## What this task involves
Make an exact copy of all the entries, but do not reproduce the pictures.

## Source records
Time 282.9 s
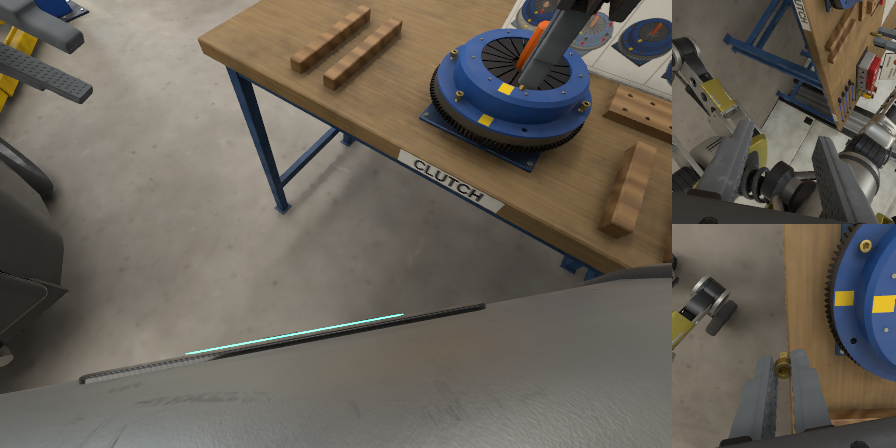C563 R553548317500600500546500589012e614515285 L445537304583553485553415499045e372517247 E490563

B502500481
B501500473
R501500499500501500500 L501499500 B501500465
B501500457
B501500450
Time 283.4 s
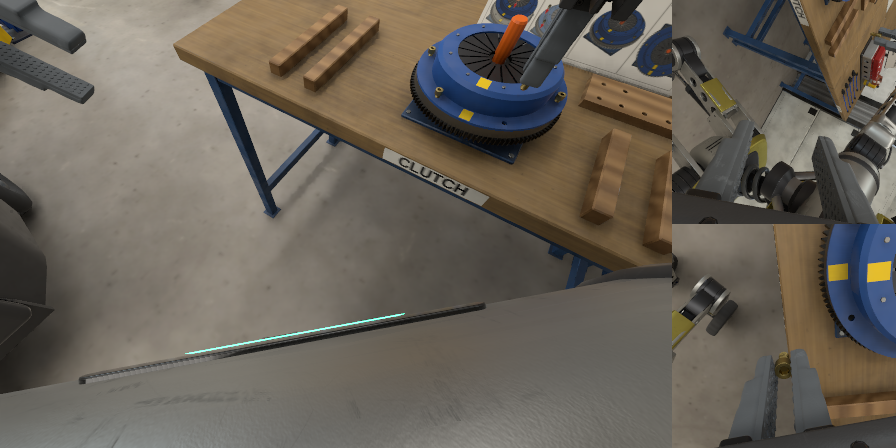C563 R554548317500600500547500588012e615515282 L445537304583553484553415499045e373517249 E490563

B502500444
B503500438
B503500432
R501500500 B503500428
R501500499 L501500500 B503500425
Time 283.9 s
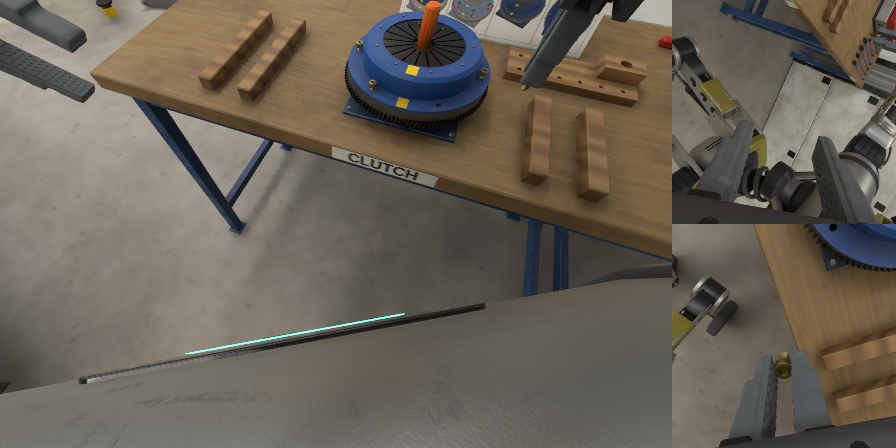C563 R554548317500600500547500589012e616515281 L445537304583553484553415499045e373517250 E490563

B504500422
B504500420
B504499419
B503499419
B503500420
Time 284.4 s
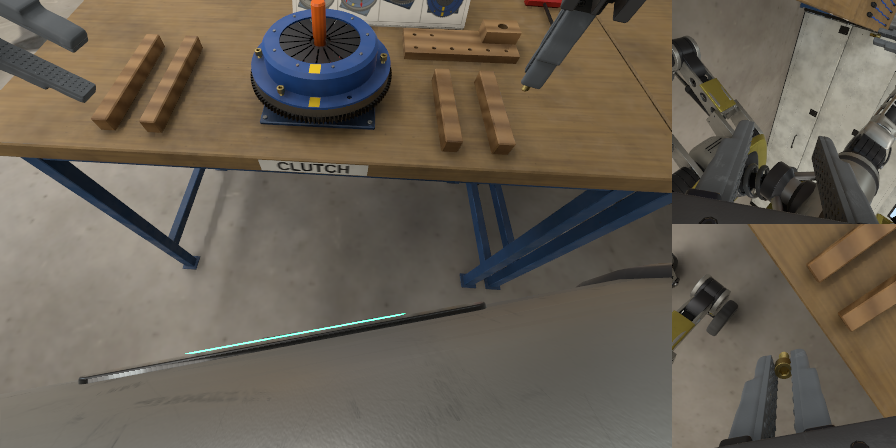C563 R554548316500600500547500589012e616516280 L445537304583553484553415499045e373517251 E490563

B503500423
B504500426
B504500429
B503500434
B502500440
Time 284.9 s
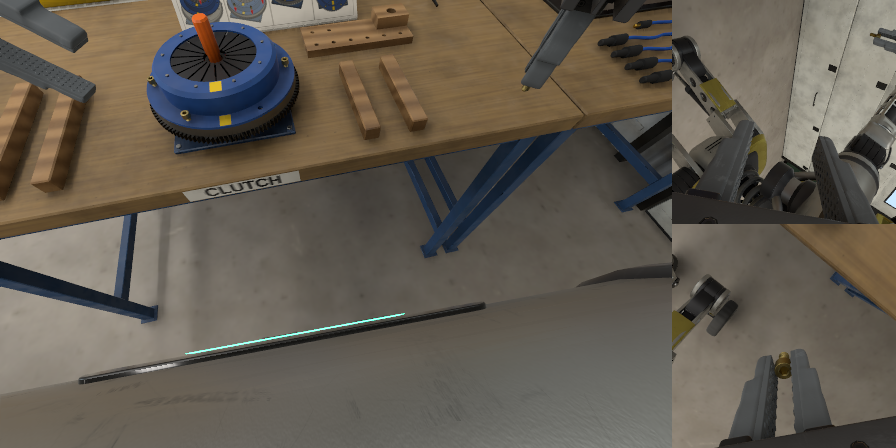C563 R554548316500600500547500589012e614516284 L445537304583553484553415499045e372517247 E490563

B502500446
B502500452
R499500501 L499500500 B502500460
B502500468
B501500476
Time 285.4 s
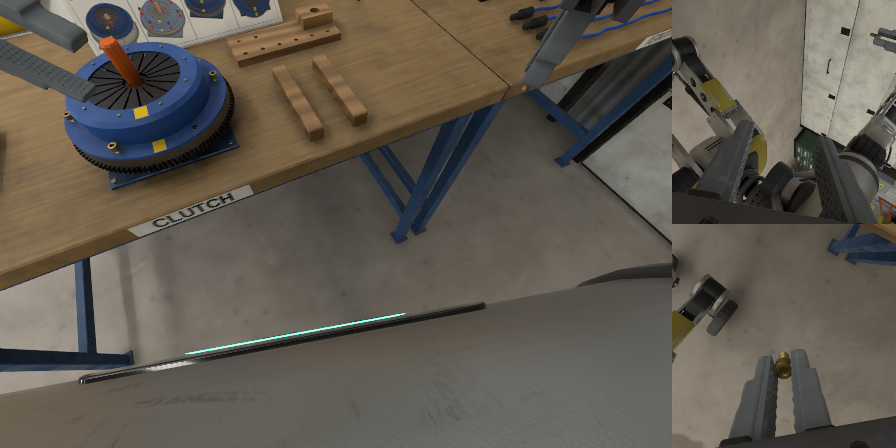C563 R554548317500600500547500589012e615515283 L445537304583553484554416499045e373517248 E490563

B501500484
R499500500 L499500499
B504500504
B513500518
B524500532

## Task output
Time 282.9 s
C563 R553548317500600500546500589012e614515285 L445537304583553485553415499045e372517247 E490563

B502500481
B501500473
R501500499500501500500 L501499500 B501500465
B501500457
B501500450
Time 283.4 s
C563 R554548317500600500547500588012e615515282 L445537304583553484553415499045e373517249 E490563

B502500444
B503500438
B503500432
R501500500 B503500428
R501500499 L501500500 B503500425
Time 283.9 s
C563 R554548317500600500547500589012e616515281 L445537304583553484553415499045e373517250 E490563

B504500422
B504500420
B504499419
B503499419
B503500420
Time 284.4 s
C563 R554548316500600500547500589012e616516280 L445537304583553484553415499045e373517251 E490563

B503500423
B504500426
B504500429
B503500434
B502500440
Time 284.9 s
C563 R554548316500600500547500589012e614516284 L445537304583553484553415499045e372517247 E490563

B502500446
B502500452
R499500501 L499500500 B502500460
B502500468
B501500476
Time 285.4 s
C563 R554548317500600500547500589012e615515283 L445537304583553484554416499045e373517248 E490563

B501500484
R499500500 L499500499
B504500504
B513500518
B524500532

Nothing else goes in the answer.